For AI agents: a documentation index is available at the root level at /llms.txt and /llms-full.txt. Append /llms.txt to any URL for a page-level index, or .md for the markdown version of any page.
This guide provides step-by-step procedures for deploying a single gateway cluster with distributed service execution, where gateway servers handle management functions and dedicated runner nodes handle service execution.
Overview
A distributed execution cluster consists of:
Shared database (etcd or DynamoDB): Stores cluster data and coordinates communication between gateway servers
Gateway server(s): Manages automation resources and delegates execution to runners
Runner nodes: Execute automation services and report results back to gateway server(s)
Gateway client: Sends requests to the gateway server for processing
Prerequisites
Before starting the deployment:
Ensure all nodes have IAG installed
Verify network connectivity between all components
Have administrative access to configure each component
Understand your desired cluster topology and node assignments
Step 1: Configure the shared database
Choose between etcd or Amazon DynamoDB based on your infrastructure preferences and requirements. Both databases store cluster data and enable coordination between cluster nodes.
Option A: Configure etcd database
The etcd database stores data in a persistent key-value store and enables coordination between cluster nodes.

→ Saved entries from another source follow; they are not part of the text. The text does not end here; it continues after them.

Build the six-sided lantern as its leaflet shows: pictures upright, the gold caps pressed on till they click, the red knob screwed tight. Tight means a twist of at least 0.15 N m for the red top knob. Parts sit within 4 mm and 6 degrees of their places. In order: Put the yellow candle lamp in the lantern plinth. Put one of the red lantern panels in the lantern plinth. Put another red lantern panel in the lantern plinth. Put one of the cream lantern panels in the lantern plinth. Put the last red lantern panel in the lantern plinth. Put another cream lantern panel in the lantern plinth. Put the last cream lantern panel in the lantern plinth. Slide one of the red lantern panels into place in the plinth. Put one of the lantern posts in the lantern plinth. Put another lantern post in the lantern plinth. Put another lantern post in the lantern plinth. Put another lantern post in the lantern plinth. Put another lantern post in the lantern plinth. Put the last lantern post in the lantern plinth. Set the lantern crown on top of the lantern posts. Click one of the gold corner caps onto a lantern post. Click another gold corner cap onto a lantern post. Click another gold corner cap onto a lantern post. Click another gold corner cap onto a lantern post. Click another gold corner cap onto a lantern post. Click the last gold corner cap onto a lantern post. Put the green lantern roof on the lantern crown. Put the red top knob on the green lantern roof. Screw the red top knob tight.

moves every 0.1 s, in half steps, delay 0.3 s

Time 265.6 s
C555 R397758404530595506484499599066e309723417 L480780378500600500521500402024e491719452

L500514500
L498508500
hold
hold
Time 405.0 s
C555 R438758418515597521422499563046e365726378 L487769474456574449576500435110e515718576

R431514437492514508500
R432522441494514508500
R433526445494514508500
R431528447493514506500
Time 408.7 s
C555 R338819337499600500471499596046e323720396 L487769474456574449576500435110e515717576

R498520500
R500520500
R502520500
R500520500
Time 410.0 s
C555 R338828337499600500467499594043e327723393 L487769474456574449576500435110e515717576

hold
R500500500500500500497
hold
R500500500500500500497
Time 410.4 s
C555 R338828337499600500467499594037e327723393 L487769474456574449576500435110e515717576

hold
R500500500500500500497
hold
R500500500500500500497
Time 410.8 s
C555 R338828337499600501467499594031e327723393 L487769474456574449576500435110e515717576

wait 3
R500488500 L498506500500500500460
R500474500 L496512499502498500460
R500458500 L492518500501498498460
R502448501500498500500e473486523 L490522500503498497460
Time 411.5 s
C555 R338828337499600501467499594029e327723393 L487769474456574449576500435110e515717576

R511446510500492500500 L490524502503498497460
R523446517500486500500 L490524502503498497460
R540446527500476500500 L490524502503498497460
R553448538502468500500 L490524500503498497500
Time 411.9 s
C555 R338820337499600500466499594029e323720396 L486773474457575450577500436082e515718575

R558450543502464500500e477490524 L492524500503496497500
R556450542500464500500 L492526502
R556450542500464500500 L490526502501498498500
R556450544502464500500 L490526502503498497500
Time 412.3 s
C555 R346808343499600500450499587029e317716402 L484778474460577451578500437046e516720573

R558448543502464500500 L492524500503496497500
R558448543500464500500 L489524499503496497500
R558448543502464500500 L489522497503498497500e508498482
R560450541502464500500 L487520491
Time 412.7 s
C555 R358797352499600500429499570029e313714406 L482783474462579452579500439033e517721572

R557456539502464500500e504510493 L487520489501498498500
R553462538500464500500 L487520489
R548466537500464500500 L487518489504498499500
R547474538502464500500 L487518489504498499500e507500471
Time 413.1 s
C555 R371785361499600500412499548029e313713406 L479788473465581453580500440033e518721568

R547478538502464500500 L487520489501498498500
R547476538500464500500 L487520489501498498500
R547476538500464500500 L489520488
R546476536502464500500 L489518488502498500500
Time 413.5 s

Verify successful authentication before proceeding
Ensure client has appropriate permissions for intended operations
Step 5: Verify cluster deployment
Test cluster connectivity
Check runner registration:
Run iagctl get runners from the gateway client
Verify all expected runners appear in the output
Confirm runners show as online and available
Verify cluster status:
Check that all runners are registered with the same cluster ID
Confirm gateway server recognizes all runners
Review logs for any connectivity issues
Test service execution
Execute test services:
Run automation requests through the gateway client
Monitor execution across different runner nodes
Verify round-robin distribution is working correctly
Monitor execution logs:
Observe logs on runner nodes during service execution
Confirm services execute on the expected runner nodes
Verify results are returned correctly to the client
Performance verification
Test load distribution:
Execute multiple concurrent requests
Verify load is distributed across available runners
Monitor resource utilization on runner nodes
Validate failover behavior:
Temporarily disable a runner node
Confirm execution continues on remaining runners
Verify automatic redistribution of load
Troubleshooting common issues
Unable to register runners
Check database connectivity: Verify all nodes can connect to the shared database (etcd or DynamoDB)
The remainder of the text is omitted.